One of the positions:

HGMuller

I don't quite understand your procedure. Minimax is just a score-propagation scheme for establishing which of the evaluations in the tree leaves is the relevant one. So in the end your judgements about the positions are based on this evaluation function. And the most important contribution to evaluation in chess-like games is the material balance in terms of piece values. And the random positions you show are not tactically quiet at all; both sides have hanging pieces. So the principal variation will involve a lot of captures.
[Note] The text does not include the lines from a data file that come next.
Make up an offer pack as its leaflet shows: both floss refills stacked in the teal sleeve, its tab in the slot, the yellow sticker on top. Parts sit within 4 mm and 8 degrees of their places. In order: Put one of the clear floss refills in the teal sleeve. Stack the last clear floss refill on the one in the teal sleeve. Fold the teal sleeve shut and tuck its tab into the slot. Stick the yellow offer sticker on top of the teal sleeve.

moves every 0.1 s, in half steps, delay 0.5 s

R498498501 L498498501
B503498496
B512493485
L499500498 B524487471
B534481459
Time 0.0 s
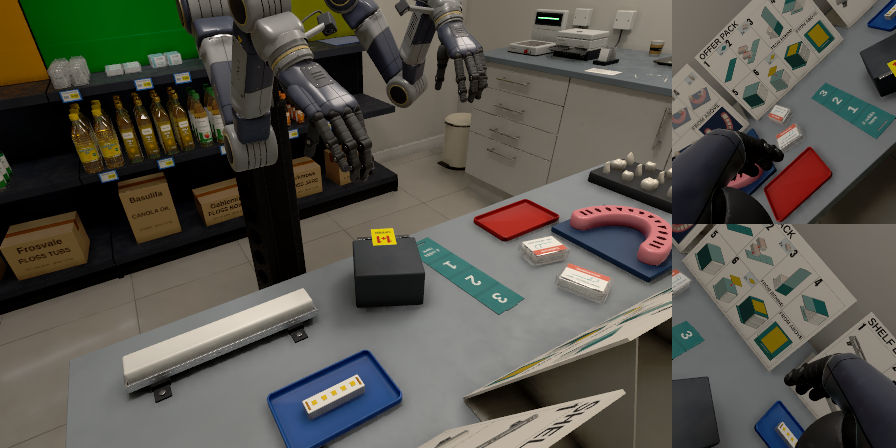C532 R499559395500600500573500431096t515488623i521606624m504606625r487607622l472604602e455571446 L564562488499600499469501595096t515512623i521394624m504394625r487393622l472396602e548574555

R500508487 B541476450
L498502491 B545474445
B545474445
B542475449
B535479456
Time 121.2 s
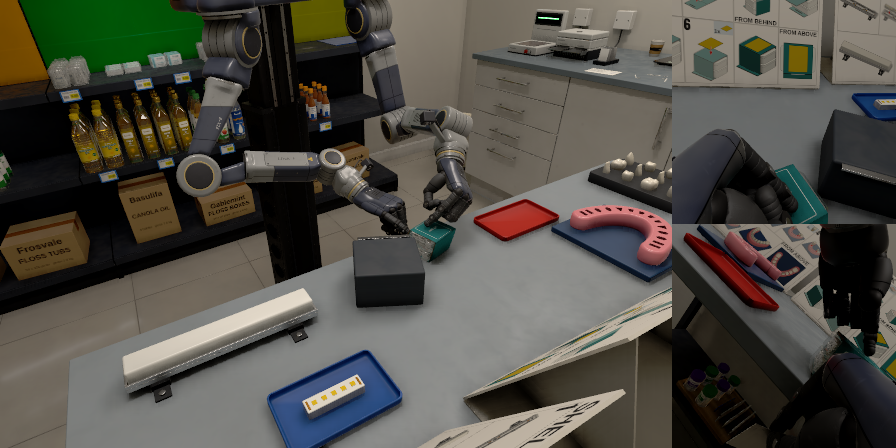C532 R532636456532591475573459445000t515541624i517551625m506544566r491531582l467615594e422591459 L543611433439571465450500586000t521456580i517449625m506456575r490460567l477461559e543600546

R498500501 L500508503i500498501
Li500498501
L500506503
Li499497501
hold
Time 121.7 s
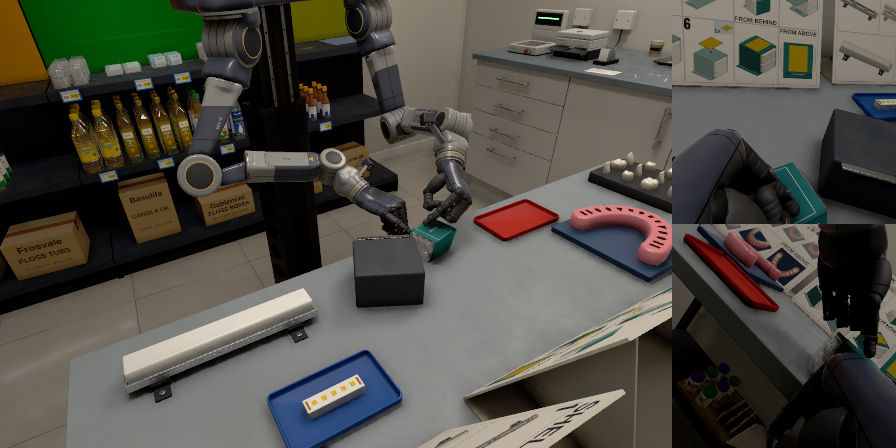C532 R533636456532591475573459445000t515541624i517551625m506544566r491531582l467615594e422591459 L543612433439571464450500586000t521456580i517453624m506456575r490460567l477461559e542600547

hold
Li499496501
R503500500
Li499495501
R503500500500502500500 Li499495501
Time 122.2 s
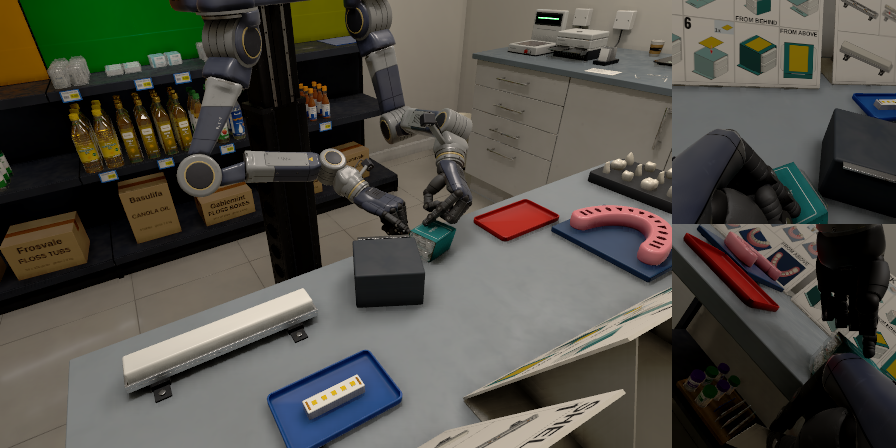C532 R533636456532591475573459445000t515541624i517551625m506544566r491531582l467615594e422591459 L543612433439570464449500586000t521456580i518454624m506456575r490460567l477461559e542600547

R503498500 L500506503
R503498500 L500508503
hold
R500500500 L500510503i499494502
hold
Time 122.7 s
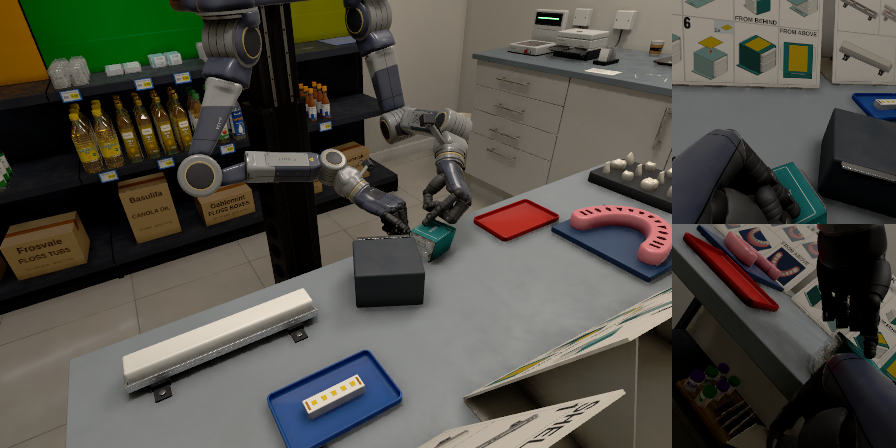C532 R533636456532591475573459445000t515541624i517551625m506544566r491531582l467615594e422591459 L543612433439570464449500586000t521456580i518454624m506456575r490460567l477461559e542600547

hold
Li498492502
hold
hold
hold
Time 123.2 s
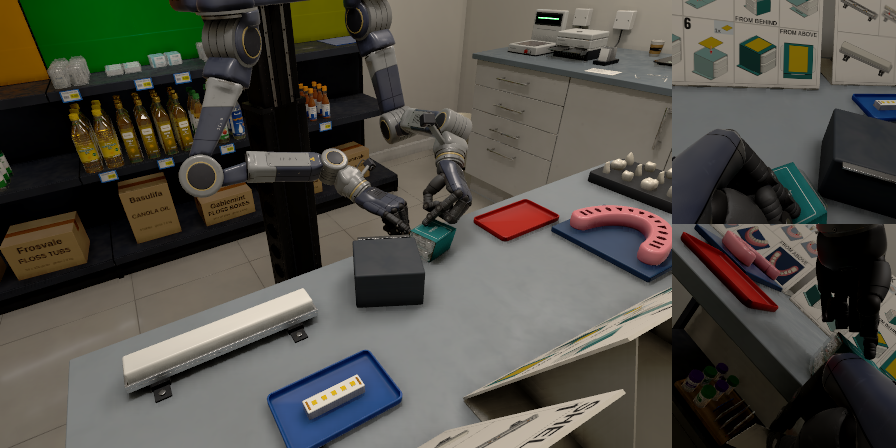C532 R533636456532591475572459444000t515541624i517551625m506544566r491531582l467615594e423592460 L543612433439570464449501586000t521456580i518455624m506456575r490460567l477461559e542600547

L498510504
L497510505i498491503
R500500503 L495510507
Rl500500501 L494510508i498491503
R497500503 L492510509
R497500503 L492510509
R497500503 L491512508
How can you avoid that what you get out in these conditions is simply what you put in as piece value in the evaluation function?

evert823

I will elaborate later. But I did mention that my evaluation function here does not know or put in any piece value. It counts attacked squares of each army.

evert823

To explain how it works:

The evaluation function counts the squares attacked by each of the armies, and takes the difference between these numbers. It's that simple (*).

For a magical piece without direct attacking power, it will not count any attacking power. But minmax will make sure that these pieces count for something.The magical pieces will help the other (allied) pieces to maximize their attacks. That's what should be observable in the leaves somehow, as minmax is trying to find clever ways to deploy these pieces.(Same with a Queen that may be blocked in one position, but finds much more freedom in a leave.)

 (*)OK, it also does a few additional steps to guarantee, that the outcome ends up within a particular range, that does not mingle with values that represent absolute win for white or black.And where we actually find an absolute win, in this procedure, it will be detected and count. 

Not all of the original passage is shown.